On Aug. 28, the IRS issued Notice 2020-65, which allowed employers to defer the withholding, deposit, and payment of certain payroll taxes on wages from Sept. 1 through Dec. 31, 2020. While the Trump administration believes this will provide Americans with much-needed relief, many are worried about the effects this will bring to early 2021.
As the CARES Act was set to expire, The Senate and House of Representatives were expected to sign an economic relief package aimed to continue helping those being affected by COVID-19. On July 31st, 2020, after failed attempts to pass new stimulus legislation, the CARES Act expired. Following the expiration, Democrats and Republicans continued negotiations with hopes to provide continued relief through a new stimulus package. However, both sides failed to agree on key issues, ultimately, negotiations ended without a bipartisan stimulus package.
With a lack of new stimulus efforts, Trump enacted his executive powers to provide relief to Americans. On August 8th, 2020, Trump announced four executive orders aimed to relieve Americans from hardships due to COVID-19. These four orders addressed extending increased unemployment benefits, extending the eviction moratoriums, student loan relief, and a deferral of payroll taxes from Sept. 1, 2020, to Dec. 31, 2020.
As an attempt to provide more funds to Americans, Trump ordered employers to defer the withholding of payroll taxes to those who bring in a biweekly income of under $4,000 a pay period (about $104,000 annually). Under the new Executive Order, Americans would not pay the 6.2% employee share of Social Security taxes until the order ends on December 31, 2020. Following December 31st, Americans will still owe the unpaid taxes, unless congress decides to provide forgiveness on the deferred taxes.

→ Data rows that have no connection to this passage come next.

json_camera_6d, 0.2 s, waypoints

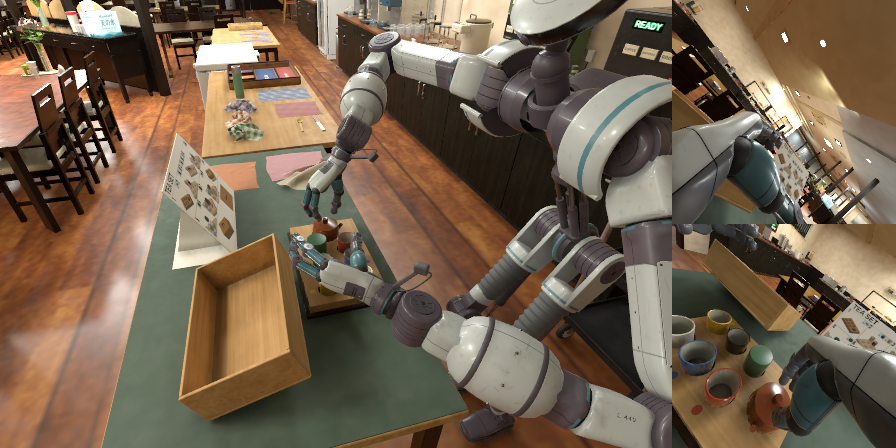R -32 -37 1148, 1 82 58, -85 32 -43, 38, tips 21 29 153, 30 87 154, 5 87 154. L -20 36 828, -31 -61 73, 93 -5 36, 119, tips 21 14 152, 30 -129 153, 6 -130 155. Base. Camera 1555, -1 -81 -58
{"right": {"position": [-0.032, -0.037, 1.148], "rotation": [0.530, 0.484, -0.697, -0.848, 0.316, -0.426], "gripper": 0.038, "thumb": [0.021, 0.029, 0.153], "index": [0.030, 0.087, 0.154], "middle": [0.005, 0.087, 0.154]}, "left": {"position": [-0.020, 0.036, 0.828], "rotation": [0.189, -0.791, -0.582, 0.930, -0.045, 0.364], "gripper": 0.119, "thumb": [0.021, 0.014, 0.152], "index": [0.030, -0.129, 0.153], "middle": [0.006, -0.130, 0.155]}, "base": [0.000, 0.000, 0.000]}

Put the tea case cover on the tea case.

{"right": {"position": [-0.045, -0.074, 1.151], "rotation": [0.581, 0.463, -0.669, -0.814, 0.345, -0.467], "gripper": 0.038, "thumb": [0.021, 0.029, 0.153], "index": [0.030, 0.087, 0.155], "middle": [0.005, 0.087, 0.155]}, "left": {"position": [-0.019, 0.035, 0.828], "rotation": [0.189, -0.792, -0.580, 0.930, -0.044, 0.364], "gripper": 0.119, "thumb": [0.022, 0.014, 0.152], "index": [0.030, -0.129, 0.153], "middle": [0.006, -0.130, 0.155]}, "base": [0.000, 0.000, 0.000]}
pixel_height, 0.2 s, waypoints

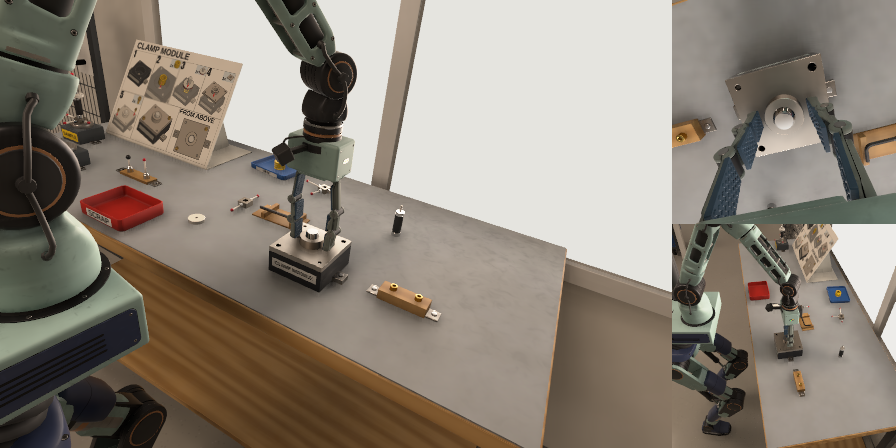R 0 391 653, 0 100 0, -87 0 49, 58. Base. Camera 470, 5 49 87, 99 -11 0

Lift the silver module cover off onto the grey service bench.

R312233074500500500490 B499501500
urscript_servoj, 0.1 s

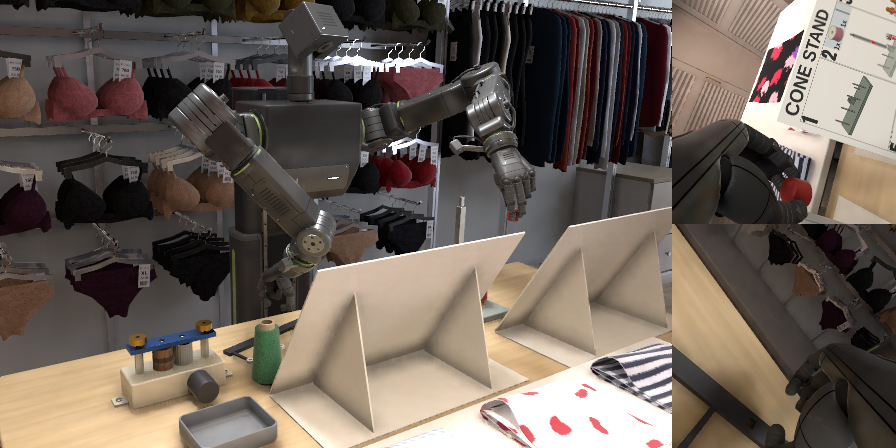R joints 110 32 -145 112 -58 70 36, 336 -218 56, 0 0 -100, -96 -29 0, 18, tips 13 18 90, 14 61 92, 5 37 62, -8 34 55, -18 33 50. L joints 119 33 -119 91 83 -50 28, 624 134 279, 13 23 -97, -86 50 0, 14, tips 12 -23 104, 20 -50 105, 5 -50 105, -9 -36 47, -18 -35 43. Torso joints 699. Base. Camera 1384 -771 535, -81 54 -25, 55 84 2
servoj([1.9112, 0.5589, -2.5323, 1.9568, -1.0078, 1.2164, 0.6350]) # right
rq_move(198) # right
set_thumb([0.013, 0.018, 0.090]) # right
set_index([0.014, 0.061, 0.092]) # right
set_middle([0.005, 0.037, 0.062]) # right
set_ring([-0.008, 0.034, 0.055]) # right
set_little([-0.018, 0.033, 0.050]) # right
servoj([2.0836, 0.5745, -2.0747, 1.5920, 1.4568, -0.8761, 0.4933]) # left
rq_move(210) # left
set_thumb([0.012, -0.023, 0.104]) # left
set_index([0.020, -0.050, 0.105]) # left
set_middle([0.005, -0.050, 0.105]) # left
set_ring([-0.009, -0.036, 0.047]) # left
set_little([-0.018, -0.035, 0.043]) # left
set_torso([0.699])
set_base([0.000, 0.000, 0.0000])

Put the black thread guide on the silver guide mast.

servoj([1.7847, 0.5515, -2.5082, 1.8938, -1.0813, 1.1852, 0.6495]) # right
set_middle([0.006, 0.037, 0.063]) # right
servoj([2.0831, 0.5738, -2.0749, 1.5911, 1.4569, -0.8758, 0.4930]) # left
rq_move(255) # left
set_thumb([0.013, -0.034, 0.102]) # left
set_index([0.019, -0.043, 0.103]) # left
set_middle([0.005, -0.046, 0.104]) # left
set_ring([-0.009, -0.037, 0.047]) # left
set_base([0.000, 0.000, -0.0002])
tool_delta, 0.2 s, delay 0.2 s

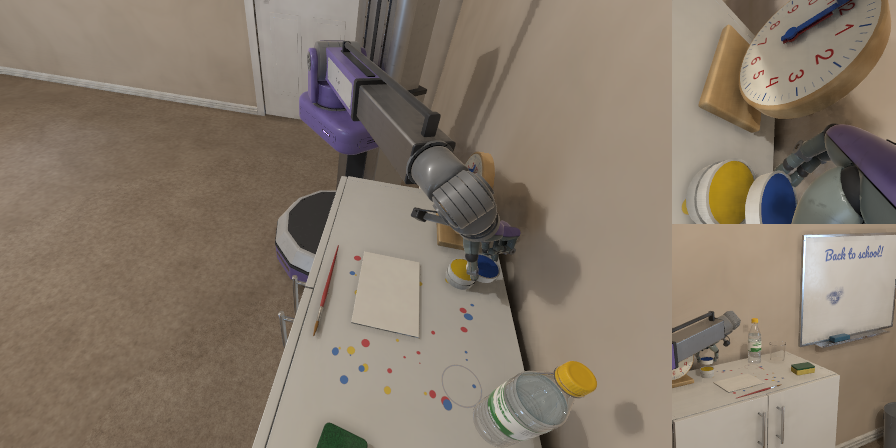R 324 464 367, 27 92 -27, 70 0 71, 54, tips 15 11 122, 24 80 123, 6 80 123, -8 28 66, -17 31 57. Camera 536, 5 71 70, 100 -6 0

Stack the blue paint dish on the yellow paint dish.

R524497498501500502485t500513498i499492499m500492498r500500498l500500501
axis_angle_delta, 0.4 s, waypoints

With the new order beginning as of September 1st, many employers have started to worry about how to implement this new policy and what role they will play. While campaigning, Trump has recently expressed the idea of eliminating the tax, which would result in the current deferrals being forgiven in 2021. With the outcome of whether or not congress will approve the payroll forgiveness, or if this tax will be eliminated, many questions about the deferrals future remain unanswered.
If these taxes are not forgiven, Americans will be forced to make up these payments between January and April of 2021. Employers will take on this responsibility and will have to organize a system to collect these unpaid taxes. The fear with this is not only how to implement a new process to collect these taxes, but what future issues will this bring to the employer.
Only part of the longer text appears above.